Additionally, the character Tim references writing the book Going After Cacciato which the author Tim had written and published previously. The theme of believing in the people around you and having reliable people with you comes from the time period being filled with people who are opposed to the action of war. This causes the people who are drafted into the mutual hate to band together to live.

==Publication==
Before the book's publication in 1990, five of the stories: "The Things They Carried," "How to Tell a True War Story," "Sweetheart of the Song Tra Bong," "The Ghost Soldiers," and "The Lives of the Dead" were published in Esquire.

"Speaking of Courage" was originally published (in heavily modified form) as a chapter of O'Brien's earlier novel Going After Cacciato.

"The Things They Carried" was also included in the 1987 volume of The Best American Short Stories, edited by Ann Beattie and the second edition of Literature: Approaches to Fiction, Poetry, and Drama by Robert DiYanni.

==Reception==
The Things They Carried has received critical acclaim and has been established as one of the preeminent pieces of Vietnam War literature. It has sold over 2 million copies worldwide and celebrated its 20th anniversary in 2010. It has received multiple awards such as France's Prix du Meilleur Livre Etranger Award and the Chicago Tribune Heartland Prize, as well as being a finalist for the Pulitzer Prize and National Book Critics Circle Award.

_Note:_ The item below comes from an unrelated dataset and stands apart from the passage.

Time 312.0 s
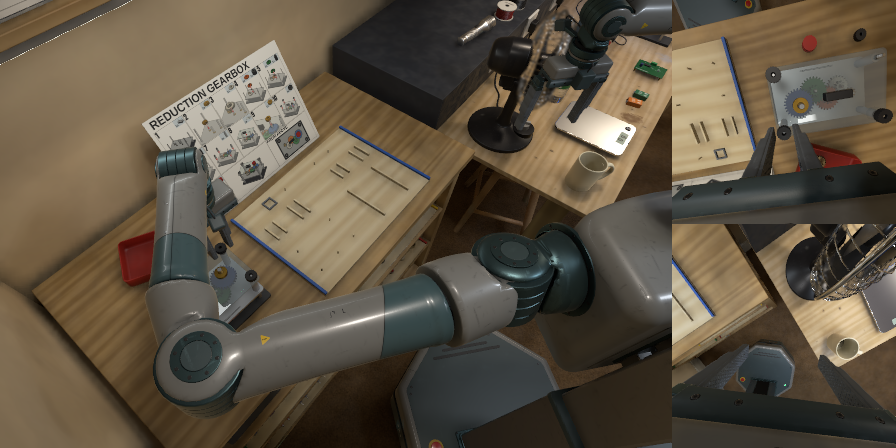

O'Brien has expressed surprise at how the book has become a staple in middle schools and high schools, stating that he "certainly hadn't imagined fourteen year-old kids and eighteen year-olds and those even in their early twenties reading the book and bringing such fervor to it, which comes from their own lives, really. The book is applied to a bad childhood or a broken home, and these are the things they're carrying. And in a way, it's extremely flattering, and other times, it can be depressing."

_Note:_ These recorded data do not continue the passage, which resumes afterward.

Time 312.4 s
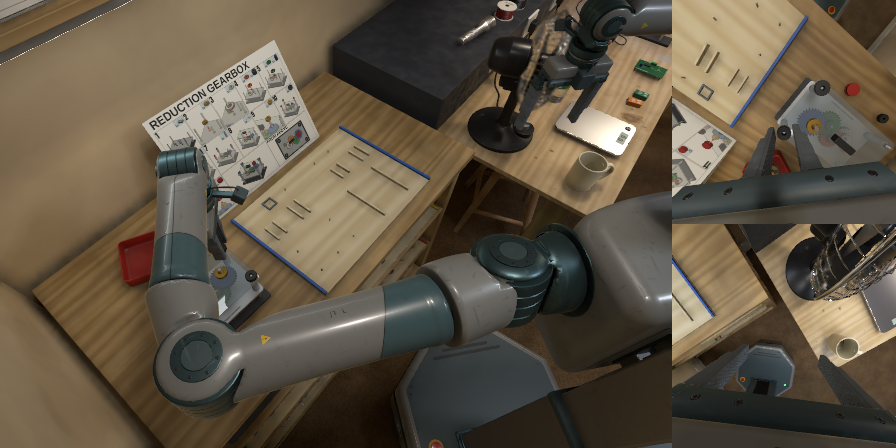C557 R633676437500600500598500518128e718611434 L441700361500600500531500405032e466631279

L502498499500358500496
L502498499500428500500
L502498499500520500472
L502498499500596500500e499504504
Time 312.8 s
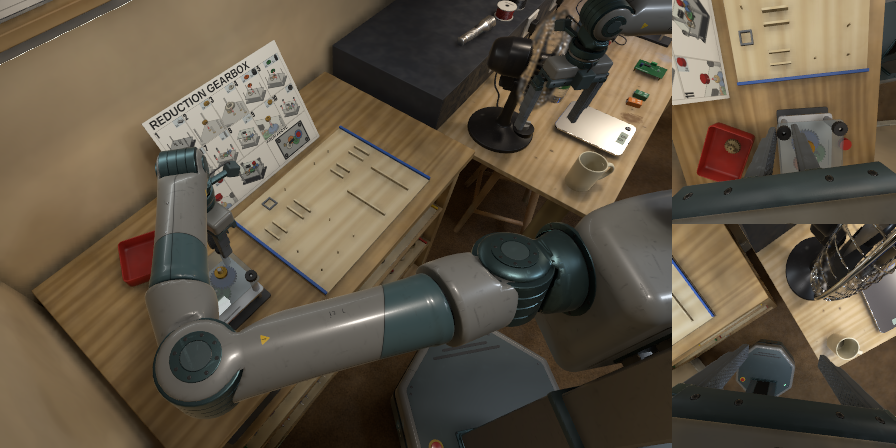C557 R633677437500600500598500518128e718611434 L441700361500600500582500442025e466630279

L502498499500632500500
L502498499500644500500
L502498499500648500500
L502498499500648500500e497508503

In 2014, the book was included in Amazon.com's list of 100 Books to Read in a Lifetime and credited as the inspiration for a National Veterans Art Museum exhibit.

It was included in the Library of Congress 2016 exhibit "America Reads" of the public’s choice of 65 of "the most influential books written and read in America and their impact on our lives".

==Adaptations==

=== Music ===
The song Pantyhose by band TV Girl describes the plot of the chapter Stockings.

===Film===
The story "Sweetheart of the Song Tra Bong" was made into a film in 1998 titled A Soldier's Sweetheart, starring Kiefer Sutherland.

A film adaptation of the book, directed by Rupert Sanders and starring Tom Hardy, is currently in pre-production. Scott B. Smith is adapting the script.

===Theatre===
The legal rights to adapt the book into a play were awarded to James R. Stowell. The book was adapted into a play and it premiered at The History Theatre in Saint Paul, Minnesota, March 14, 2014. A second production was performed at The Lied Center, Lincoln Nebraska November 5, 2015. The stories "The Things They Carried", "On the Rainy River", "How to Tell a True War Story", "Sweetheart of the Song Tra Bong", "The Man I Killed", and "Lives of the Dead" were adapted for the theatre in March 2011 by the Eastern Washington University Theatre Department as part of the universities' Get Lit! Literary Festival in cooperation with the National Endowment for the Arts The Big Read 2011, of which The Things They Carried was the featured novel. The same department remounted the production in December 2011 for inclusion as a Participating Entry in the Kennedy Center American College Theater Festival. The production was selected as an alternate for KCACTF Region VII, as well as receiving other KCACTF honors for the production's director, actors, and production staff.

===Games===
Carry. A game about war. is a 2006 tabletop role-playing game designed by Nathan D. Paoletta. Its author describes it as "heavily inspired by the films Platoon and Full Metal Jacket and the novel The Things They Carried".